Department of Health

Virtual care is the delivery of healthcare and related services where care is provided by using information and communications technologies rather than through face-to-face consultation. Virtual care can be used by healthcare providers for medical, nursing, allied health, patient education, pharmacy services and support workers. It is an overarching term encompassing telehealth (telephone and video-enabled), telemedicine, tele-education, teletherapy, telemonitoring and remote monitoring. Virtual care is a modality used to connect and provide care – it connects clinicians or any other person(s) responsible for providing care to patient(s) and carer(s).

The use of virtual care has been associated with supporting and providing tertiary consultations in ambulatory settings. Consumers and health care providers across Victoria have benefited from the increased flexibility and service choice made possible through virtual care.

Implementing virtual care requires a commitment to innovate, challenge current practice and explore all delivery possibilities using available technology as the tool.

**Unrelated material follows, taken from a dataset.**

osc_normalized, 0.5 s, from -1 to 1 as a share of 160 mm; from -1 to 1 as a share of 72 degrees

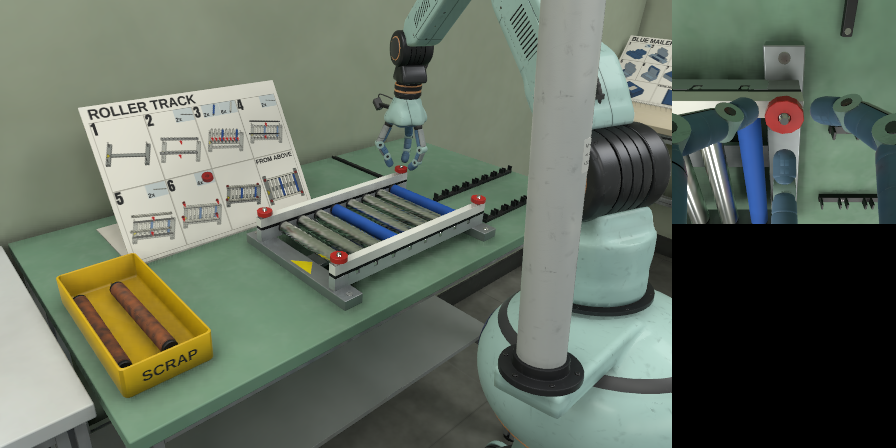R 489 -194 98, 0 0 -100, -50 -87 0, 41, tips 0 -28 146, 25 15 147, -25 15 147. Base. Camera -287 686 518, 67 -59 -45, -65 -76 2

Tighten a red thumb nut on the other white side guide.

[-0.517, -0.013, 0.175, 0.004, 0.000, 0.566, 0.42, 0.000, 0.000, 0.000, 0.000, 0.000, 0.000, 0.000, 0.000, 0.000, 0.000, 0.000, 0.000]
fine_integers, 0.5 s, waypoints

It is expected that, as a system, there will be a need to overcome barriers and enhance system enablers as services adapt to new ways of practice. To date, the adoption of virtual care has delivered many benefits to consumers, healthcare providers and organisations. Notably, these benefits include the capacity for virtual care to be cost-effective, improve clinical outcomes via consumers to access care near to real-time and a convenient alternative to the more traditional face-to-face healthcare, professional advice, and education.

Virtual care is part of a connected patient journey that may move between face-to-face care and virtual care in a manner that is clinically safe, and acceptable to both patient and provider. Clinical governance models apply equally regardless of environment and should not be any different to services provided within a bricks and mortar facility or through virtual medium.

These benefits will continue to grow as virtual care is further incorporated as part of routine healthcare service delivery in the future.

Benefits of Virtual Care

Virtual care offers many benefits to consumers, their families and carers, clinicians, healthcare providers, and the broader health system. Care delivered via virtual care modalities add value to an existing service, allow a service to be provided where it previously was not available or allow provision of services in a more efficient or effective manner.

Virtual care can assist in addressing some key barriers to equitable access of health care by providing an easily accessed and low-cost mode of service delivery. However, it is important to note that the benefits are not necessarily experienced equally or equitably by all patients.

The benefits include 1,2,3:

  • Patient-centered care: greater flexibility of choice for consumers about how and where they receive care and reduced inconvenience and stress through care received closer to home
  • Reduced travel and associated costs for the consumer
  • A safe and low-risk way for clinicians, service providers and consumers (including immunocompromised patients) to continue important health services when requiring physical distancing
  • Reduction in fail-to-attend would provide safety benefits for consumers and clinicians beyond the current pandemic – e.g., winter, flu outbreaks
  • Faster and more equitable access to services, especially for care that might not otherwise be available locally.
  • Care can be provided in socially or culturally safe and supported environments
  • Improved integration and quality of care, e.g., opportunities for multidisciplinary care and inclusion of carers across primary, community and acute care, particularly for people with chronic conditions
  • Less reliance on retrieval services to transfer and transport patients who would have otherwise been required to attend a face-to-face appointment
  • Greater scope for support and reduced professional isolation and capacity building for rural and remote clinicians
  • Where secure information sharing arrangement in place between health services, a ‘load balancing’ capability across the sector, where demand is uneven, clinicians in one health services can support other services under pressure

1Monaghesh E, Hajizadeh A. The role of telehealth during COVID-19 outbreak: a systematic review based on current evidence. BMC public health. 2020 Dec;20(1):1-9.

2 Fisher K, Davey AR, Magin P. Telehealth for Australian general practice: The present and the future. Aust J Gen Pract. 2022 Aug:626-9.

3 Snoswell CL, Taylor ML, Comans TA, Smith AC, Gray LC, Caffery LJ. Determining if telehealth can reduce health system costs: scoping review. Journal of medical Internet research. 2020 Oct 19;22(10):e17298.

Optimising Virtual Care services

Several important factors when considering virtual care include:

  • Clinical suitability of condition being treated, including requirements for monitoring and ‘hands on’ assessment.
  • Consumer appropriateness and acceptance - ability to effectively utilise and access treatment through modality.
  • Escalation pathways have been mapped and planned for in the event that the treatment plan requires escalation for alternate care.
  • Supporting equity of access and taking into consideration geography, CALD, disability, cultural safety and socio-economic factors.
  • Availability to required technology, infrastructure, and connectivity is validated prior to service delivery.
  • Privacy and security considerations including cyber-security, physical safety and privacy of the space the treatment is occurring in.
  • Opportunity for improved clinical outcomes through earlier access to care, monitoring and management.

Victorian context

Over the past five years, the Victorian Government has encouraged health services and providers to implement and upscale virtual care through project funding and provision of a state-wide video consulting platform.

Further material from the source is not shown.